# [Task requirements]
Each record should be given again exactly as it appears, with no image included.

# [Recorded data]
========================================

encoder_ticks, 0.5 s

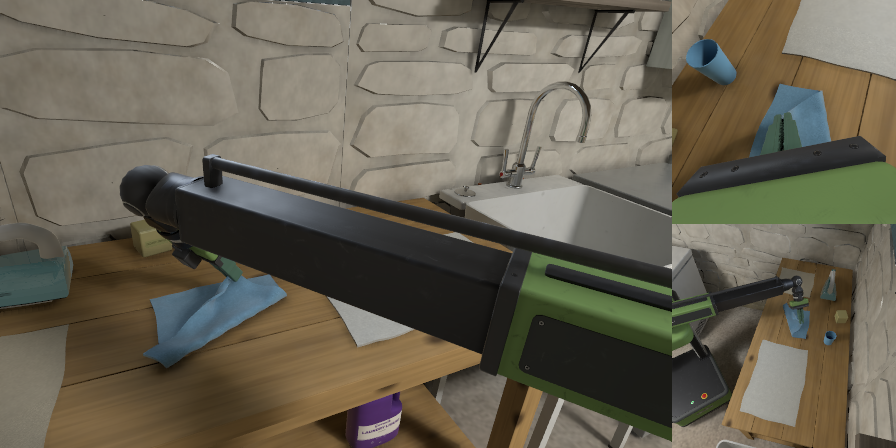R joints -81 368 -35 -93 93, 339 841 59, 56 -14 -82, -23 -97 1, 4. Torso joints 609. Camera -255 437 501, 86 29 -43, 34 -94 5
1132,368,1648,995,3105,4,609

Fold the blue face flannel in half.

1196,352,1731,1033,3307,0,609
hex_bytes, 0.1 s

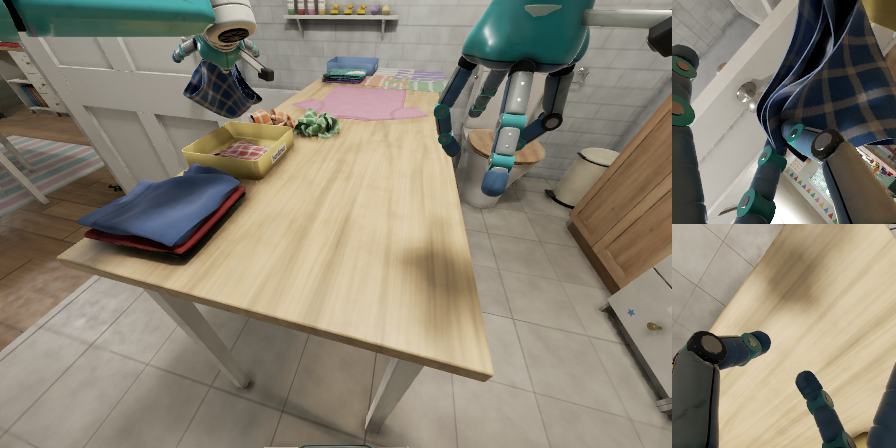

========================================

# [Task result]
encoder_ticks, 0.5 s

R joints -81 368 -35 -93 93, 339 841 59, 56 -14 -82, -23 -97 1, 4. Torso joints 609. Camera -255 437 501, 86 29 -43, 34 -94 5
1132,368,1648,995,3105,4,609

Fold the blue face flannel in half.

1196,352,1731,1033,3307,0,609
hex_bytes, 0.1 s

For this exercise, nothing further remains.